Art. 84 Pensioenwet
Verplichting tot collectieve waardeoverdracht bij liquidatie van de pensioenuitvoerder
   1.De pensioenuitvoerder is verplicht tot waardeoverdracht aan een andere pensioenuitvoerder bij liquidatie van de eerstgenoemde pensioenuitvoerder.

   2.In geval van een waardeoverdracht als bedoeld in het eerste lid gelden de volgende voorwaarden:
      a. het voornemen tot waardeoverdracht aan een pensioenuitvoerder wordt door de overdragende pensioenuitvoerder uiterlijk drie maanden voor de beoogde datum van waardeoverdracht schriftelijk gemeld aan de toezichthouder en de toezichthouder heeft binnen die periode geen verbod tot waardeoverdracht opgelegd;
      b. de overdrachtswaarde wordt zodanig door de overdragende pensioenuitvoerder vastgesteld dat de voor mannen en vrouwen te verwerven pensioenrechten gelijk zijn, waarbij aan het vereiste van collectieve actuariële gelijkwaardigheid op basis van dezelfde grondslagen wordt voldaan.

   3.Het tweede lid, onderdeel b, is met betrekking tot:
      a. uitkeringsovereenkomsten van toepassing op pensioenaanspraken die vanaf 1 januari 2002 zijn opgebouwd;
      b. premieovereenkomsten en kapitaalovereenkomsten van toepassing op pensioenaanspraken die vanaf 1 januari 2005 zijn opgebouwd.

   4.Op pensioenaanspraken die voor de in het derde lid genoemde data zijn opgebouwd is de eis van individuele actuariële gelijkwaardigheid, bedoeld in artikel 71, vierde lid, van toepassing tenzij in de pensioenovereenkomst is overeengekomen dat de voorwaarden, bedoeld in het tweede lid, onderdeel b, van toepassing zijn.

   5.Voorzover het bij de toepassing van het eerste lid pensioenaanspraken betreft die als gevolg van een premievrije voortzetting van die pensioenaanspraken worden opgebouwd is onderdeel b van het tweede lid van toepassing indien het recht op die premievrije voortzetting is ontstaan op of na 1 januari 2002.

   6.Elk beding strijdig met dit artikel is nietig.

   7.Bij of krachtens algemene maatregel van bestuur kunnen regels worden gesteld aan het vaststellen van de overdrachtswaarde.

Memorie van Toelichting
Wanneer een pensioenfonds of verzekeraar wordt opgeheven moeten de pensioenaanspraken en pensioenrechten bij een andere pensioenuitvoerder worden ondergebracht.
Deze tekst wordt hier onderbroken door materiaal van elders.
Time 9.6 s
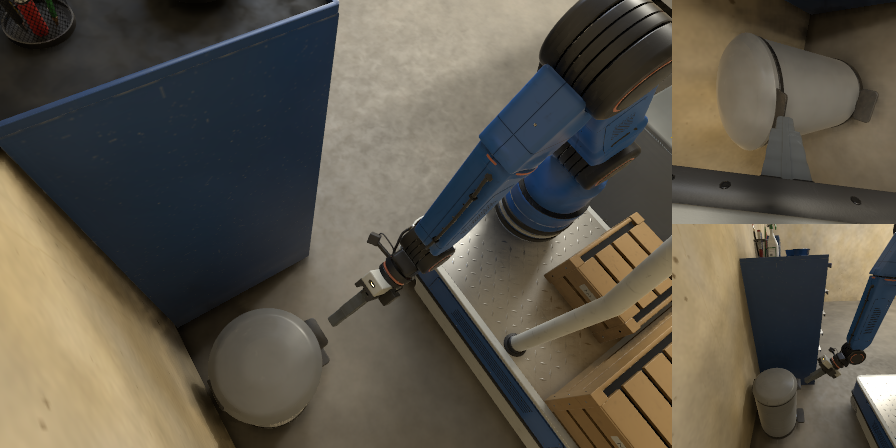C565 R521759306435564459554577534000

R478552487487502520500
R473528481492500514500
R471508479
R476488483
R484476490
In dat geval is géén instemming (uitdrukkelijk of stilzwijgend) van de deelnemers, gewezen deelnemers, gewezen partners of pensioengerechtigden vereist, maar gelden wel de in het tweede lid omschreven voorwaarden.

Ten aanzien van een verzekeraar die geliquideerd wordt in de periode waarin een noodregeling van toepassing is, of de verzekeraar die failliet is gelden in het kader van de Wet toezicht verzekeringsbedrijf 1993 (in de toekomst vervangen door de Wet op het financieel toezicht) nog aanvullende bepalingen.